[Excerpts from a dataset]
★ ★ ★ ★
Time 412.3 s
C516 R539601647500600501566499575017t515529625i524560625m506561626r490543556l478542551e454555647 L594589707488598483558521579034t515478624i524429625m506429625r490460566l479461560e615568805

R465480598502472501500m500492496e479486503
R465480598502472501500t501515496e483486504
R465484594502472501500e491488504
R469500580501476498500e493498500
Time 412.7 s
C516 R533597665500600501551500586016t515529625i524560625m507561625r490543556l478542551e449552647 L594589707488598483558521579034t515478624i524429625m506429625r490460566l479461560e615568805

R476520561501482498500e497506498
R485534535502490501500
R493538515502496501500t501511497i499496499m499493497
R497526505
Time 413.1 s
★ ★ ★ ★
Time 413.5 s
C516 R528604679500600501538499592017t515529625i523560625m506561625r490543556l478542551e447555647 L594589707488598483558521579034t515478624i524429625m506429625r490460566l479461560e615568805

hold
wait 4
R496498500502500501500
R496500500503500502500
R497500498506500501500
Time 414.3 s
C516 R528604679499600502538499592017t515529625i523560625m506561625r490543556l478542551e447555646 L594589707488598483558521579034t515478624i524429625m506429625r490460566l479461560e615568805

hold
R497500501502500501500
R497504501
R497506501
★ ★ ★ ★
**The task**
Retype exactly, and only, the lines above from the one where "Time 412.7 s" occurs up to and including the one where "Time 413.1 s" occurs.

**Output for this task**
Time 412.7 s
C516 R533597665500600501551500586016t515529625i524560625m507561625r490543556l478542551e449552647 L594589707488598483558521579034t515478624i524429625m506429625r490460566l479461560e615568805

R476520561501482498500e497506498
R485534535502490501500
R493538515502496501500t501511497i499496499m499493497
R497526505
Time 413.1 s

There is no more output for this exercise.